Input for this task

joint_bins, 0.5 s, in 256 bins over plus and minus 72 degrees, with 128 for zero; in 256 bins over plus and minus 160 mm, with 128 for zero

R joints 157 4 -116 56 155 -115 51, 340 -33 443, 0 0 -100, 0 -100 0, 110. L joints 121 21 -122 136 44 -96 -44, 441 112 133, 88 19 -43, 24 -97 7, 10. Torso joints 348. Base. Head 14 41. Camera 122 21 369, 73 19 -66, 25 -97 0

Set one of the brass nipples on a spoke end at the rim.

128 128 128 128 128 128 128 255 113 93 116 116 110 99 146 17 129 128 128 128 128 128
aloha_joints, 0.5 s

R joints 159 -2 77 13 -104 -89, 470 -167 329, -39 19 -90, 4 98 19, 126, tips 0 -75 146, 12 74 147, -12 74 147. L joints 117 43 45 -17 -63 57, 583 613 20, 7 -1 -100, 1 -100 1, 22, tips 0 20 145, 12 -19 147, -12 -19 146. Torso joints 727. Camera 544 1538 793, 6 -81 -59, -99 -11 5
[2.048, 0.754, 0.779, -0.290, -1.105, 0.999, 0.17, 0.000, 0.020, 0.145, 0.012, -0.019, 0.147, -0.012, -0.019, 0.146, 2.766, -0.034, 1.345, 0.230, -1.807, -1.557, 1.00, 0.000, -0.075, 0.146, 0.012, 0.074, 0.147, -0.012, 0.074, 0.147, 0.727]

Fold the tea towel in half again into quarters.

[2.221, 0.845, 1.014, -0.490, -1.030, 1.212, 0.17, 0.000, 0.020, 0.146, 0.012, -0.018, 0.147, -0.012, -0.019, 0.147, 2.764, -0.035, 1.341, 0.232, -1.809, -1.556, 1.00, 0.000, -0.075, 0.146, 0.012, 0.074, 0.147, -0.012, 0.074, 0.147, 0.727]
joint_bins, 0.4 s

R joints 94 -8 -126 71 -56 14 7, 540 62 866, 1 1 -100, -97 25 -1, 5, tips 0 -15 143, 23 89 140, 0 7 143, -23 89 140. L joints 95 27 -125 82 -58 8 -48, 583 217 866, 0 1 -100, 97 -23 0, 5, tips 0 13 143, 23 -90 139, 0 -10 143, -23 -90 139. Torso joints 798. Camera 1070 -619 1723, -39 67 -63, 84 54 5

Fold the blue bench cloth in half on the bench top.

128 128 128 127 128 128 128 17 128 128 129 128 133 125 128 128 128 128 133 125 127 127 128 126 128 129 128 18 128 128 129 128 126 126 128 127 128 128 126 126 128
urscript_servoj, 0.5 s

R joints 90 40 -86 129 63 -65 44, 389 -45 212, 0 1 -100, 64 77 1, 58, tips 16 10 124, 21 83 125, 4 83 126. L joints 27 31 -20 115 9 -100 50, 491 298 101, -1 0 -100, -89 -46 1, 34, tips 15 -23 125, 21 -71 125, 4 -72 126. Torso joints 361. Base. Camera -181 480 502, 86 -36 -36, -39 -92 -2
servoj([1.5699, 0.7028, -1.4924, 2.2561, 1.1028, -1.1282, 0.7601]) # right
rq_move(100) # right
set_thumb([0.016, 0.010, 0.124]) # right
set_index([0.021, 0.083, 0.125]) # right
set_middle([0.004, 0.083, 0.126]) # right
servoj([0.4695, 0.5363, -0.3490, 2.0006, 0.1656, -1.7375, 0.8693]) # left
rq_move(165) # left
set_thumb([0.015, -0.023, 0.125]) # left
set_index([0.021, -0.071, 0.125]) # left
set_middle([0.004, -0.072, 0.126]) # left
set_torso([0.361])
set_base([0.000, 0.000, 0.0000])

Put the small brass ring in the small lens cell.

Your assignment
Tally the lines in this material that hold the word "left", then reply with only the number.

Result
5